Political Assembly

Podcast 'Anthropology of Political Assembly'
This monthly podcast, Anthropology of Political Assembly, convenes conversations with anthropologists and ethnographers whose work engages questions concerning notions of the political collective... more

Members of this working group are interested in the material and semiotic enactment of political assembly, starting with key modes such as the people, the population, the crowd, and the public. We respond to the significant ways in which an emphasis on collectivity has defined political life in recent times – resurgent “populisms”, mobilizations around racist violence and environmental catastrophe, illiberal democracies, religious revivalisms. But we also take up these concerns in light of long-standing debates in social and political theory over the puzzle and pressure of the collective, among them arguments about sovereignty and popular will, charisma and authority, and the very possibility of meaningful representation. Our inquiries explore the conceptually distinct but practically intertwined and temporally recursive relations at four key points of focus which cross diverse sites and scales:

First, we explore institutionalized representations and conceptualizations of assembly, including those generated within apparatuses of “states” as well as those of trans-state actors (e.g., transnational institutions, developments projects) within global circuits of capital, authority, and aspiration. How are key modes of assembly – people, population, crowd, public – made legible, tangible, or otherwise sensible (discursively, visually, numerically) through various “official” or authoritative media and materials? We track, for example, the production of official statistics, censuses, survey maps, planning documents, policy frameworks, regulations and rules.
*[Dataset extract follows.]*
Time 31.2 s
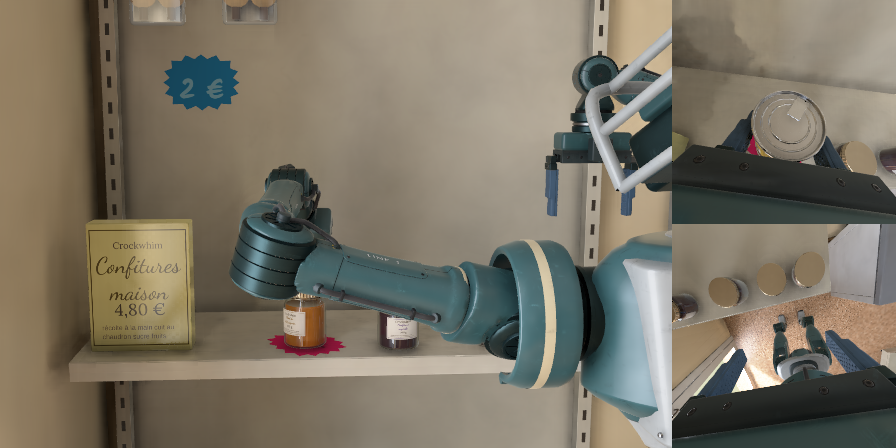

Second, we explore representations and conceptualizations of assembly that are less institutionalized and less officially empowered. This includes, for instance, the idioms, imaginings, and images that emanate and circulate in popular discourses and everyday talk, in transregional and cross-border articulations, in music, poetry, theatre, and performance, and in quotidian interactions and exchanges. Attending to such noninstitutionalized – so-called “informal” – representations means attending as well to the question of what counts as an “institution” (when, where, and by whom), and to the practices and processes by means of which certain discourses and images might become naturalized and institutionalized or challenge received, hegemonic representations and conceptualizations of assembly.

Our third point of focus attends to the concrete materializations in space and time of representations and conceptualizations of human assembly. What is entailed in the material-practical work of actually producing assembly – whether such assembly is conceptualized as people, population, crowd, public, or something else? We focus here on activities that concentrate bodies in time and space – activities as wide-ranging as door-to-door organizing, the procuring of permits from local government and police, and the hiring of cash-compensated crowds. Moreover, we are interested here not only in the real-time materialization of assembly in the fleshy time-space of public appearance, but also in the wider circulations of material representations of assemblies and gatherings in spreadsheets, in social media, in mass-media clips, and in charts, graphs, and surveys.

Fourth, we are interested in the recursive ways in which all of three of these concerns shape and reshape one another in the context of political life. That is, we trace the interactions among representations and conceptualizations of both institutionalized and non-institutionalized assembly, along with their material-practical forms and media. We take up this concern at moments of overt political contestation as well as in the muted struggles of everyday life. We focus especially on the ways in which this happens in the context of electoral democracy and bids to political representation – that is, in bids to inhabit and wield the authority of elected offices where political democracy is formally institutionalized and empowered. This recursive attention to various representations and materializations of political forms of assembly – people, the population, the crowd, and the public – allows for an account of how they come to be empowered and materially instantiated in time and space, and also of how they change.